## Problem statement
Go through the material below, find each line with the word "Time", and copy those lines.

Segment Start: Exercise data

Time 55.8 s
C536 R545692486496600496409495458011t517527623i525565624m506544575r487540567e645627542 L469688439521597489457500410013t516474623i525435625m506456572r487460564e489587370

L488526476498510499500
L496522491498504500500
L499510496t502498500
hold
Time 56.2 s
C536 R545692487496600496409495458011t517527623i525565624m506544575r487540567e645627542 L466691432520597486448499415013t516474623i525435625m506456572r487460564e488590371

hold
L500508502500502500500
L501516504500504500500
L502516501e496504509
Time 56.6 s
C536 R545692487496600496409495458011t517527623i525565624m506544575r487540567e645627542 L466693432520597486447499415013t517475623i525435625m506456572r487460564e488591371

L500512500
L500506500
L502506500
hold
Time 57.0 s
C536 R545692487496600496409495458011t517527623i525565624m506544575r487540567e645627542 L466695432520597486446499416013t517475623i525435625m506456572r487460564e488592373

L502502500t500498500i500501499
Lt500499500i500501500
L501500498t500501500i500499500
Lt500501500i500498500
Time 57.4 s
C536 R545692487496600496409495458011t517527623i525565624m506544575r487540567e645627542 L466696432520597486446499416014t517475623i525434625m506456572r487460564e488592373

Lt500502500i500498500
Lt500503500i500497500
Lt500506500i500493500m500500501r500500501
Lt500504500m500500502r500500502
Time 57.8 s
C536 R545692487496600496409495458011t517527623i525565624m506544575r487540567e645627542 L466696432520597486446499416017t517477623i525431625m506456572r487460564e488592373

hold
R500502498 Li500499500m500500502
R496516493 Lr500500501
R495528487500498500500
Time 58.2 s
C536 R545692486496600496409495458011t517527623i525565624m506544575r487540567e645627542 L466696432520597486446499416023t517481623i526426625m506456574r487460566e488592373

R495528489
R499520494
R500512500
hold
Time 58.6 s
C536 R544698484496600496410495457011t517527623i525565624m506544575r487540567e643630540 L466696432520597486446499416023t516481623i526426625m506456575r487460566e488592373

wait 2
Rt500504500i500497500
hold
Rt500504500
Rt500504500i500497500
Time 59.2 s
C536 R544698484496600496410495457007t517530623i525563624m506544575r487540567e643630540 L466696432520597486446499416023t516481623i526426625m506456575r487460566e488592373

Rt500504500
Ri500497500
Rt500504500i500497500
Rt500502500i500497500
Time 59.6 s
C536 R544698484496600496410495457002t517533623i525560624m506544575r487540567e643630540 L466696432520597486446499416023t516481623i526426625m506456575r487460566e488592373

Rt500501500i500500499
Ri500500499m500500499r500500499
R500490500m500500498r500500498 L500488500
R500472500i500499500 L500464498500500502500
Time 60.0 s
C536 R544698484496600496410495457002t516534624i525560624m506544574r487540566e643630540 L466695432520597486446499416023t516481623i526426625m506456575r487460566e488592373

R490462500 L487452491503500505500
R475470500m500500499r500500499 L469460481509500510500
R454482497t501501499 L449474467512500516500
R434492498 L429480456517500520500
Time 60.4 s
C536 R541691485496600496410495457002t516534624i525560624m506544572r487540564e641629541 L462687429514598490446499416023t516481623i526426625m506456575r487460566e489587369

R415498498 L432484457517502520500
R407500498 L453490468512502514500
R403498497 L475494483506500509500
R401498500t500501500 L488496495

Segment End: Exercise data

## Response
Time 55.8 s
Time 56.2 s
Time 56.6 s
Time 57.0 s
Time 57.4 s
Time 57.8 s
Time 58.2 s
Time 58.6 s
Time 59.2 s
Time 59.6 s
Time 60.0 s
Time 60.4 s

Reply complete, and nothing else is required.